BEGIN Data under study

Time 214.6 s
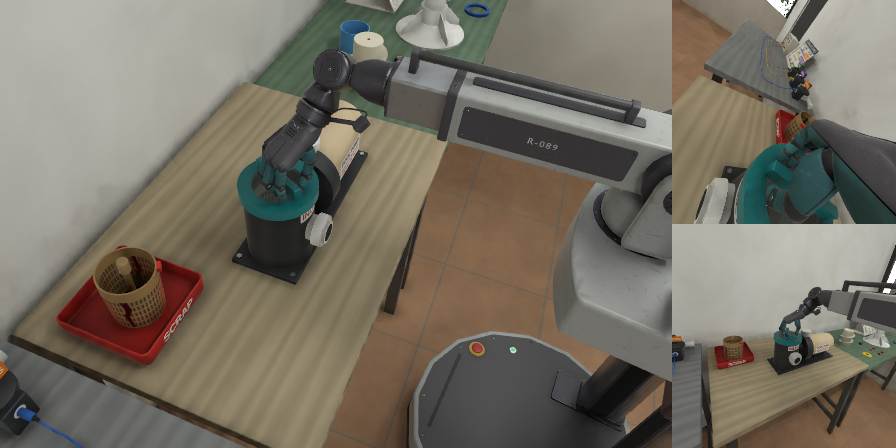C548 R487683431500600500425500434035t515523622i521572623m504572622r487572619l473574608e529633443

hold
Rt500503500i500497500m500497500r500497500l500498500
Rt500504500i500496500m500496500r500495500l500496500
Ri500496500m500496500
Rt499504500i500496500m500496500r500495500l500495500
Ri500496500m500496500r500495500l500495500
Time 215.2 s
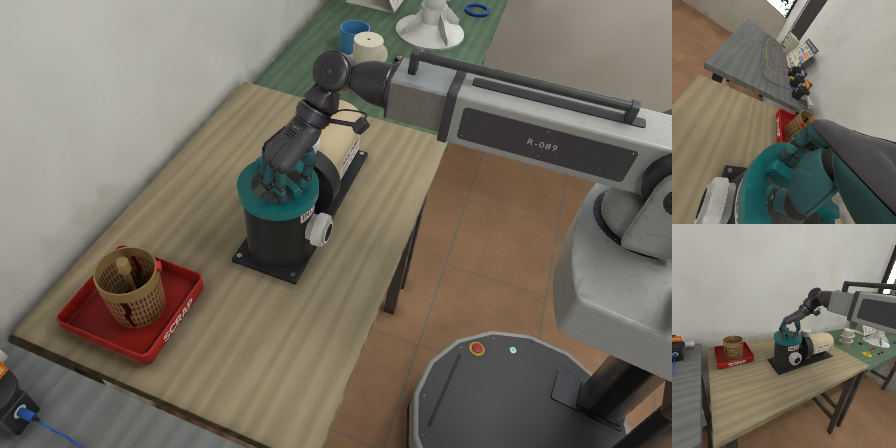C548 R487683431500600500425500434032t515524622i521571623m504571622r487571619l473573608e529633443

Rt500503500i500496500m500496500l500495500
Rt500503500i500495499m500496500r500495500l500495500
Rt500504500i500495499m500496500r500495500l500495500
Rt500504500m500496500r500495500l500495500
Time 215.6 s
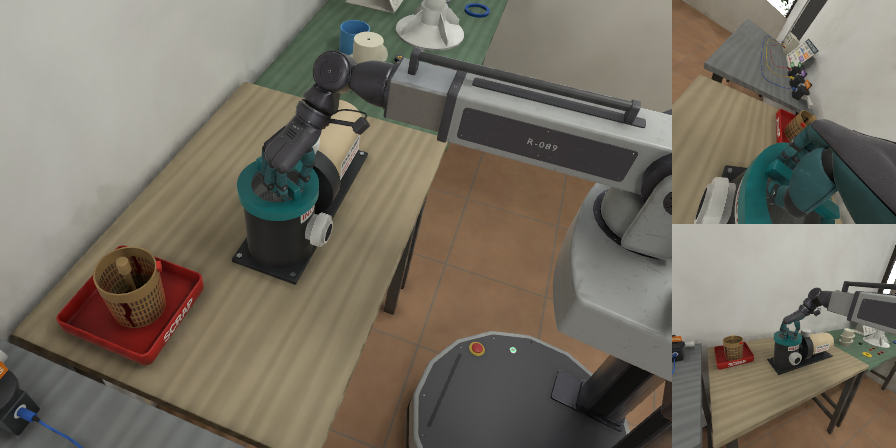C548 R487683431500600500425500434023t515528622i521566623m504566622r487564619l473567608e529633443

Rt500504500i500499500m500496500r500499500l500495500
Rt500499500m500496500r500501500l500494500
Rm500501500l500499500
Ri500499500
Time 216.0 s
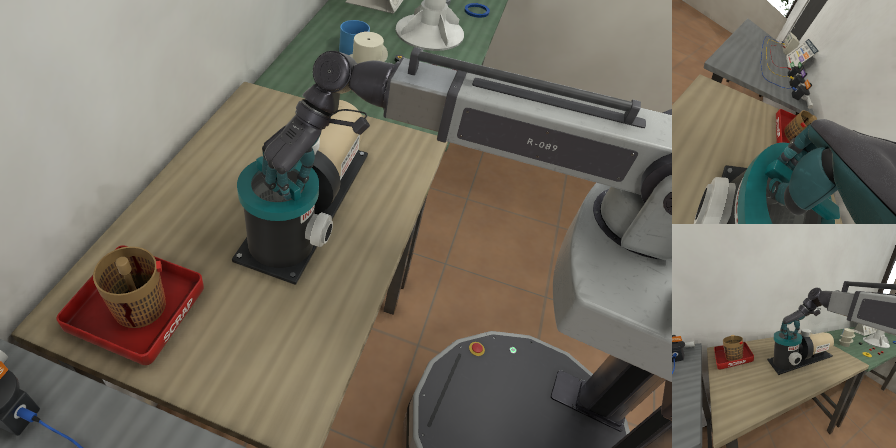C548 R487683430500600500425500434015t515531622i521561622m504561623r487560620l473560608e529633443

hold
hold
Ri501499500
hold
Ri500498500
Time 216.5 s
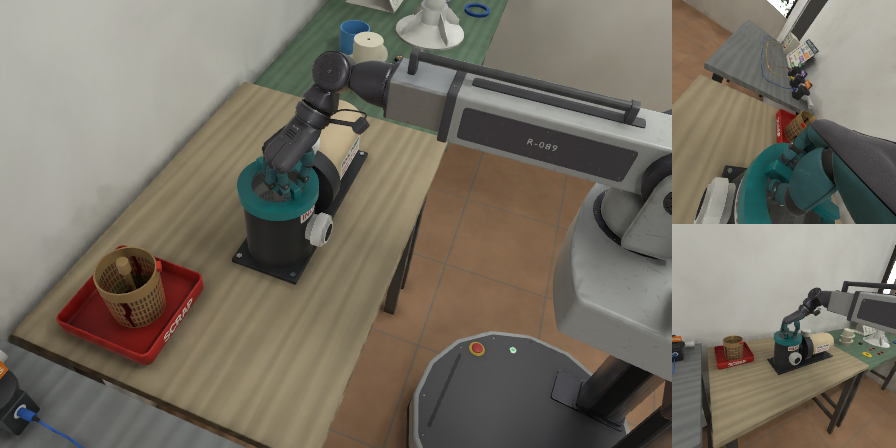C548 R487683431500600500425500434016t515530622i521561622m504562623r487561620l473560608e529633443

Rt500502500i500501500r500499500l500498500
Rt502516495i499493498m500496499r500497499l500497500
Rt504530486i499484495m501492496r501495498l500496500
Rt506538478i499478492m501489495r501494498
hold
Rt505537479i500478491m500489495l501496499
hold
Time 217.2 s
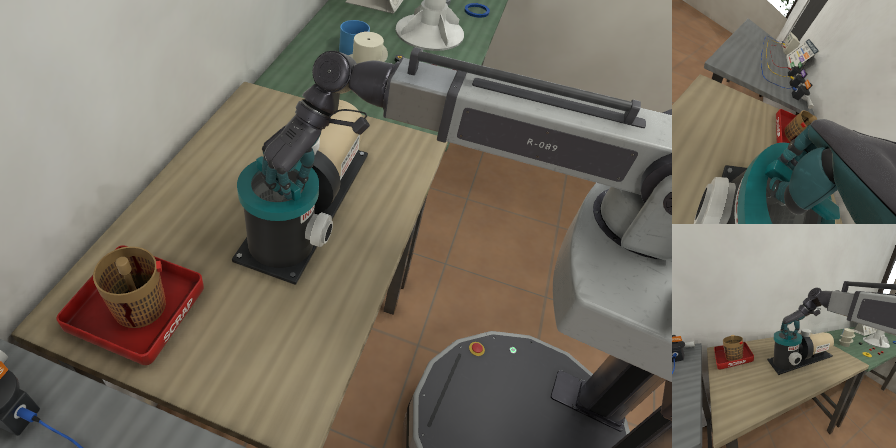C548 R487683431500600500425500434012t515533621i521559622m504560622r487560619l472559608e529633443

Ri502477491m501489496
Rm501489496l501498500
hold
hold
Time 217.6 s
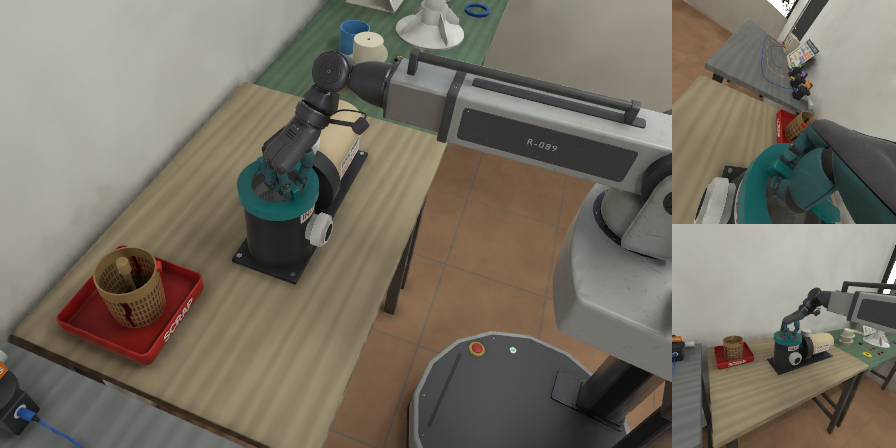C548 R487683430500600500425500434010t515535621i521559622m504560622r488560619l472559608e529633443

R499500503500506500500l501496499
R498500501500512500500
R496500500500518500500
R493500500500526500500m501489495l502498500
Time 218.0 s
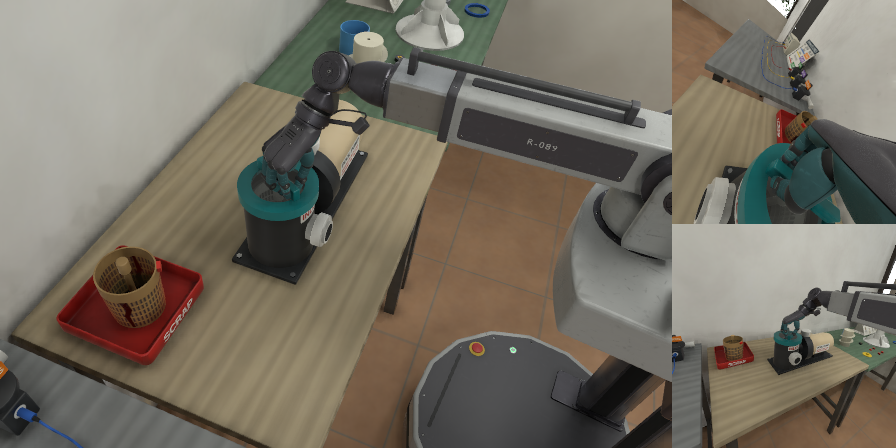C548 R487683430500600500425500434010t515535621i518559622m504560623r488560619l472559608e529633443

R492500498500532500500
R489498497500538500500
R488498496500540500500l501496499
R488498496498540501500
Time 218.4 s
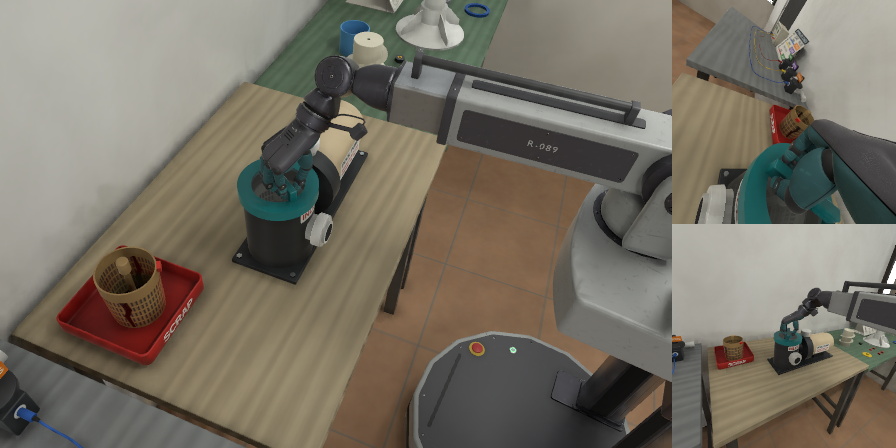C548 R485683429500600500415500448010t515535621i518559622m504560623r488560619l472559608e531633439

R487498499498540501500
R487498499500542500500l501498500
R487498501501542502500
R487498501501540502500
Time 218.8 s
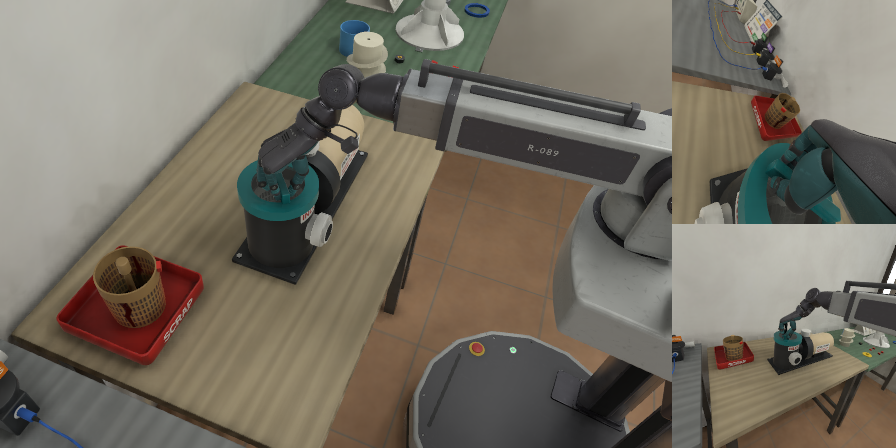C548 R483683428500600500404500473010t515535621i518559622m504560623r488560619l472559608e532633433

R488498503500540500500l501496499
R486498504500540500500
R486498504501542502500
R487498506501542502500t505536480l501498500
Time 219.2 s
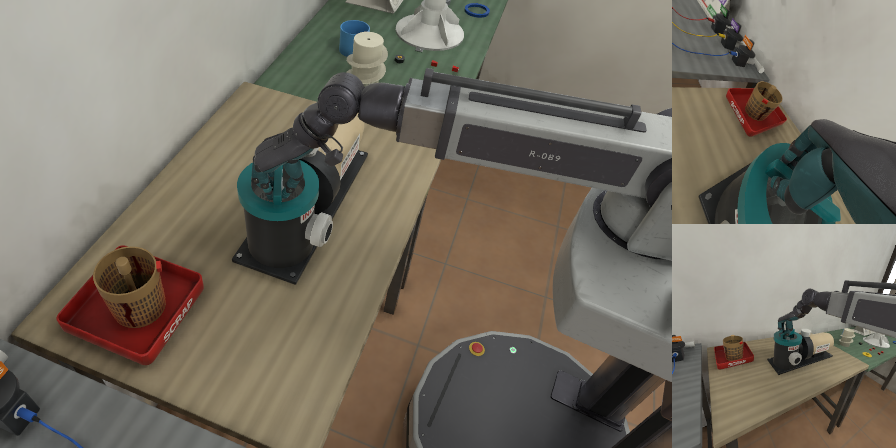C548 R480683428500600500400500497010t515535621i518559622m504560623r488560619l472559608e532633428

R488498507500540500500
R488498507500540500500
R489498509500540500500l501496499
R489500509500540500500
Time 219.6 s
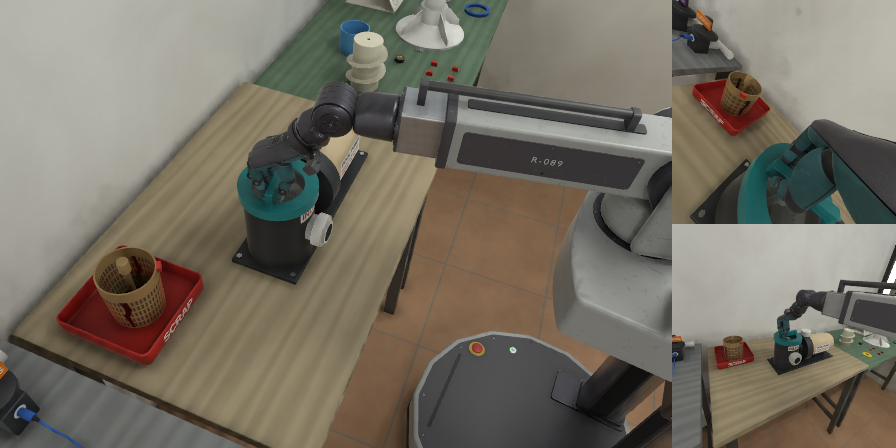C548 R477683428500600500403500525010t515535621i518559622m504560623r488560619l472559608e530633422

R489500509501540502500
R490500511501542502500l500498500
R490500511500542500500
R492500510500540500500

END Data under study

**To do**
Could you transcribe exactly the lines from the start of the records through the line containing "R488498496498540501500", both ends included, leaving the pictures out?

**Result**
Time 214.6 s
C548 R487683431500600500425500434035t515523622i521572623m504572622r487572619l473574608e529633443

hold
Rt500503500i500497500m500497500r500497500l500498500
Rt500504500i500496500m500496500r500495500l500496500
Ri500496500m500496500
Rt499504500i500496500m500496500r500495500l500495500
Ri500496500m500496500r500495500l500495500
Time 215.2 s
C548 R487683431500600500425500434032t515524622i521571623m504571622r487571619l473573608e529633443

Rt500503500i500496500m500496500l500495500
Rt500503500i500495499m500496500r500495500l500495500
Rt500504500i500495499m500496500r500495500l500495500
Rt500504500m500496500r500495500l500495500
Time 215.6 s
C548 R487683431500600500425500434023t515528622i521566623m504566622r487564619l473567608e529633443

Rt500504500i500499500m500496500r500499500l500495500
Rt500499500m500496500r500501500l500494500
Rm500501500l500499500
Ri500499500
Time 216.0 s
C548 R487683430500600500425500434015t515531622i521561622m504561623r487560620l473560608e529633443

hold
hold
Ri501499500
hold
Ri500498500
Time 216.5 s
C548 R487683431500600500425500434016t515530622i521561622m504562623r487561620l473560608e529633443

Rt500502500i500501500r500499500l500498500
Rt502516495i499493498m500496499r500497499l500497500
Rt504530486i499484495m501492496r501495498l500496500
Rt506538478i499478492m501489495r501494498
hold
Rt505537479i500478491m500489495l501496499
hold
Time 217.2 s
C548 R487683431500600500425500434012t515533621i521559622m504560622r487560619l472559608e529633443

Ri502477491m501489496
Rm501489496l501498500
hold
hold
Time 217.6 s
C548 R487683430500600500425500434010t515535621i521559622m504560622r488560619l472559608e529633443

R499500503500506500500l501496499
R498500501500512500500
R496500500500518500500
R493500500500526500500m501489495l502498500
Time 218.0 s
C548 R487683430500600500425500434010t515535621i518559622m504560623r488560619l472559608e529633443

R492500498500532500500
R489498497500538500500
R488498496500540500500l501496499
R488498496498540501500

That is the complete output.